Specific motivations for combination and how they render claims obvious:

• Miniaturization and Space Saving: The '828 patent already demonstrated the advantage of tunable elements to achieve multi-band operation, thus avoiding the need for a separate fixed-tuned antenna for every single frequency within a band. Extending this concept to a single antenna for all bands, rather than separate high-band and low-band antennas as in '828, would be a logical next step for space-constrained portable devices.
• Simultaneous Multi-Band Operation: While '828 focused on one-at-a-time operation for cellular calls, the preamble of the '763 patent acknowledges the need for new standards like IEEE 802.11ad, which might require simultaneous capabilities in 2.4 GHz, 5.8 GHz, and 60 GHz bands. A PHOSITA would recognize that to achieve this simultaneous operation on a shared antenna, known RF techniques for managing multiple signals (e.g., using splitters to feed a single antenna from multiple transceivers, as shown in FIG. 3 of the '763 patent) would be necessary. The '763 patent itself describes the use of "individual RF tuners 30, 32, and 34" for different transceivers, feeding a single antenna, and mentions that "input signals are split and routed to each of the respective tuner circuits, and may use a Wilkinson or simple ohmic splitter". These are well-known techniques.
• Isolation Requirements: The '763 patent explicitly states that a "key to proper operation is to also, while providing good matching, provide sufficient RF isolation so that the transmitters in other hands do not overload the front end receiver of a band that is receiving". A PHOSITA would know that achieving simultaneous multi-band operation on a single antenna would necessitate robust isolation. The '763 patent suggests solutions like adjusting the tuner for high impedance at other bands, using "low cost LC circuits... to create an RF Trap," "buffer amplifiers, tuned amplifiers, as well as tuned trap circuits," and "RF antenna switches". These are all standard RF components and techniques taught in general RF engineering literature (e.g., Pozar) and known to a PHOSITA. Furthermore, the use of frequency selective surfaces (FSS) or metamaterials for isolation, as referenced by Ragan et al. in US patent publication 20080238801, further strengthens the obviousness of achieving isolation.

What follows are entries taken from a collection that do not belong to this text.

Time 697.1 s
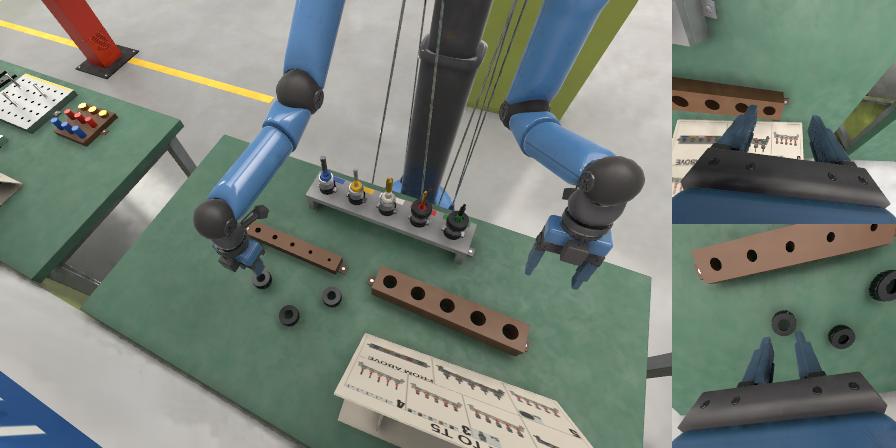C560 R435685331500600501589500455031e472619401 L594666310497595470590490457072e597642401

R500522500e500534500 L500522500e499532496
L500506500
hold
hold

• Controller Functionality (Claims 4, 6, 17): The '828 patent already teaches a controller providing bias voltages to tune varactors. A PHOSITA would find it obvious to expand the functionality of such a controller to manage multiple tuners or a more complex single multiband tuner to facilitate simultaneous operation across multiple bands, especially given the availability of increasingly integrated multiband transceiver chips (as noted in the '763 patent, FIG. 4 and its description). The controller's functions described in '763, such as receiving feedback, adjusting control signals, and managing power, are standard for optimizing performance in active RF systems.
• Simultaneous Matching (Claim 10): The requirement for a tuner to match an antenna to a transceiver "simultaneously" across multiple bands (Claim 10) is a direct consequence of implementing simultaneous multi-band operation on a single antenna. Given the existing tunable antenna technology ('828, Paratek, Agile) and the clear need for multi-band devices, a PHOSITA would be motivated to develop or adapt impedance matching networks to achieve this simultaneous matching, utilizing the known active elements and control systems. The description of individual tuners for each band in FIG. 3, which collectively feed a single antenna, implicitly teaches a system capable of simultaneous matching.

In summary, the '763 patent takes the known concept of actively tuned multi-band antennas (as taught by '828) and applies it to a single antenna for simultaneous multi-band operation. This extension is motivated by well-recognized problems in the art (space, cost, complexity) and is achieved by combining existing active tuning techniques with conventional RF signal splitting, combining, switching, and isolation methods, which are all within the purview of a PHOSITA.